Recompone su cara, no quiere que Carmen vea  miedo ni dudas. Carmen está sentada en la silla de enea de la cocina, abrazada por ese chal lleno de cuadros multicolores de ganchillo, ese chal que tanto le gusta. Nada más verla, Pedro se da cuenta de que no le hace falta decir nada: ella lo sabe. No obstante, con voz segura que saca de no sabe qué rincón, Pedro resume la situación con una frase.

-No te preocupes, Carmen, yo me ocupo- Y coge una bolsa.

1

Se dirige a la pequeña habitación donde, en su tiempo libre, se dedica a su afición desde siempre: arreglar relojes. Le gustan los relojes, esos objetos que miden el tiempo, ese tiempo que se queda, a veces, enredado en los objetos.  Ante él, en la pared, varios despertadores de esferas de vivos colores y un viejo reloj de cuco esperan colgados, pacientemente.
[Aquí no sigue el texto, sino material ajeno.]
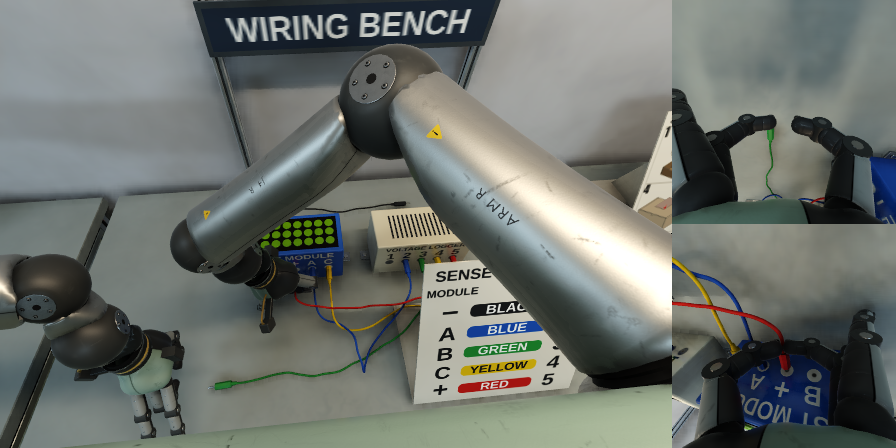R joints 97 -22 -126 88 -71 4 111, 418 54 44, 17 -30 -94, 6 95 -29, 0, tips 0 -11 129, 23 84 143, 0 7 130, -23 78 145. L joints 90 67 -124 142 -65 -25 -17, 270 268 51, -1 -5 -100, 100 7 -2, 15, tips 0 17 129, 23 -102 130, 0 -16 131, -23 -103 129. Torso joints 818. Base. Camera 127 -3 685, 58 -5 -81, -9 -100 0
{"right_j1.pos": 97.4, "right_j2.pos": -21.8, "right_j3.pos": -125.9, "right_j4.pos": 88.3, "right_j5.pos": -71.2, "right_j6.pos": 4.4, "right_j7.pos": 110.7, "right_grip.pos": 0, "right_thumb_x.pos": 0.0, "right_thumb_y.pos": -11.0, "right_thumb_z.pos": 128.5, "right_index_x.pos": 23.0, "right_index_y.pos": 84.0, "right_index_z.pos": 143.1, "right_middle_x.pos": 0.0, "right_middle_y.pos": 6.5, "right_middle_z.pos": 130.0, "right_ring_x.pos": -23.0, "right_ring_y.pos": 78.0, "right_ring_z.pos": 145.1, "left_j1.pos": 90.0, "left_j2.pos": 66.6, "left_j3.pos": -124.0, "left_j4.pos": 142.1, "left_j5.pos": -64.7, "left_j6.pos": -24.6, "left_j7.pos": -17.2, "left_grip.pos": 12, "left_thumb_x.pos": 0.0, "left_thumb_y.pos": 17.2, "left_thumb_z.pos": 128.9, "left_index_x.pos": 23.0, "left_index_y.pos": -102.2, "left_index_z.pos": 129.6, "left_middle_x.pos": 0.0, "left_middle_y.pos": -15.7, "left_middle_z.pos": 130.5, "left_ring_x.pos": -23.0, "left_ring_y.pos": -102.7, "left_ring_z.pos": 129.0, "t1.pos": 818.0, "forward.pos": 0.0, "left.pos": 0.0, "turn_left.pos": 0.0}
Cada uno marca una hora diferente. Encima de su mesa de trabajo, el flexo se curva vigilando todo lo que se amontona en ella: relojes de pulsera desmontados, pinzas, lupas, punzones, alicates, destornilladores…
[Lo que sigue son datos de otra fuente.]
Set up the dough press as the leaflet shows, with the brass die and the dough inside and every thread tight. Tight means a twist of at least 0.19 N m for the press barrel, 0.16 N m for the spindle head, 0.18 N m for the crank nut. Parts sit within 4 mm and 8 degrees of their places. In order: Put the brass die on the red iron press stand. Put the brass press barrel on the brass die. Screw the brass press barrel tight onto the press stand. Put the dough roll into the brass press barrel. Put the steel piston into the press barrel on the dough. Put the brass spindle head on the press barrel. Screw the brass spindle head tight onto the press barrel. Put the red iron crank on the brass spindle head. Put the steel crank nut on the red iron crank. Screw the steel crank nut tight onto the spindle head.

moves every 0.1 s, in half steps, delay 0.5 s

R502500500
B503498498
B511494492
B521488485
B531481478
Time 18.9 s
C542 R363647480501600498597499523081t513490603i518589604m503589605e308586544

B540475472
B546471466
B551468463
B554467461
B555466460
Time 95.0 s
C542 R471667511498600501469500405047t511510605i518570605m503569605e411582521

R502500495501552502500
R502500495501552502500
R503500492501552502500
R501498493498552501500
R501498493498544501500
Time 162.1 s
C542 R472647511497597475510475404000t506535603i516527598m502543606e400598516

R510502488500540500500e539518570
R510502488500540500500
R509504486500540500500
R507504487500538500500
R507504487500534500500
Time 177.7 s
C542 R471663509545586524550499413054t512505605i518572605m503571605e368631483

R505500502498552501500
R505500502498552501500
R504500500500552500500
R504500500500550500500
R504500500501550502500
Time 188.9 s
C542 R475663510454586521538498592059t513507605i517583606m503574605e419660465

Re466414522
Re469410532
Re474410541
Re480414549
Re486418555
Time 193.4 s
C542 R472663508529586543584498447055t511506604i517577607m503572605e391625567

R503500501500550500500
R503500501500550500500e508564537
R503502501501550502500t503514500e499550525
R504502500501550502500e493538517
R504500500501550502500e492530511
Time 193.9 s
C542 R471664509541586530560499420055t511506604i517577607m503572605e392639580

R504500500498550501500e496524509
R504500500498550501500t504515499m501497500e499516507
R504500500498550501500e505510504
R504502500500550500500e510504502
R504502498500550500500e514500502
Coge sin dudar el reloj de pulsera de su amigo José, su amigo de infancia, que se lo dejó para arreglar hacía tiempo. Frunce el ceño, pensando… Fue antes de que el volcán entrase en erupción, hace semanas. Lo observa en su mano. Se detuvo en una hora donde las cosas eran fáciles, donde no había cenizas entrando por las ventanas.

No hay tiempo que perder, coge el reloj y lo mete en la bolsa.

2

Entra en el baño. Por la pequeña ventana se cuela esa luz grisácea tan extraña de los últimos días, una luz que parece flotar entre las baldosas verdes que cubren la pared.
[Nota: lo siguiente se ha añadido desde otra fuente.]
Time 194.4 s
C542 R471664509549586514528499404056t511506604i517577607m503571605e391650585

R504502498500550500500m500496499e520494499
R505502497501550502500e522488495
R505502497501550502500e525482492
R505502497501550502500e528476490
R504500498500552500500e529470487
Le viene a la memoria cómo eligieron Carmen y él esos azulejos, hacía más de cuarenta años, abrumados entre tantos colores para elegir. Querían reformar el baño y la cocina de la casa que habían heredado de los padres de Pedro, donde vivieron juntos hasta que los abuelos fallecieron, y donde criaron a su hijo Álvaro, que ahora vivía en la península.

Qué lujo les pareció la pequeña bañera, reinando en el espacio donde antes había una ducha. Le viene a la cabeza, brillante, el recuerdo de Carmen sonriendo pícara entre las burbujas. Fingiendo un papel de hombre serio, le recordaba que era caro gastar mucha agua. Y ahí están los hombros redondeados de Carmen con sabor a jabón, su piel rosada, su corto cabello mojado, las burbujas reflejando el verde de las baldosas en esos días en los que la luz no era gris.

Carmen, que dejó el taller de costura donde trabajaba cuando se casaron, y él sabía, aunque no lo hablaron nunca, que ella añoraba ese ajetreo. Carmen, que se pintaba cada día los labios mirándose fijamente al espejo, sonriéndose a sí misma al terminar de retocarlos, aunque ese día no fuese a salir de casa.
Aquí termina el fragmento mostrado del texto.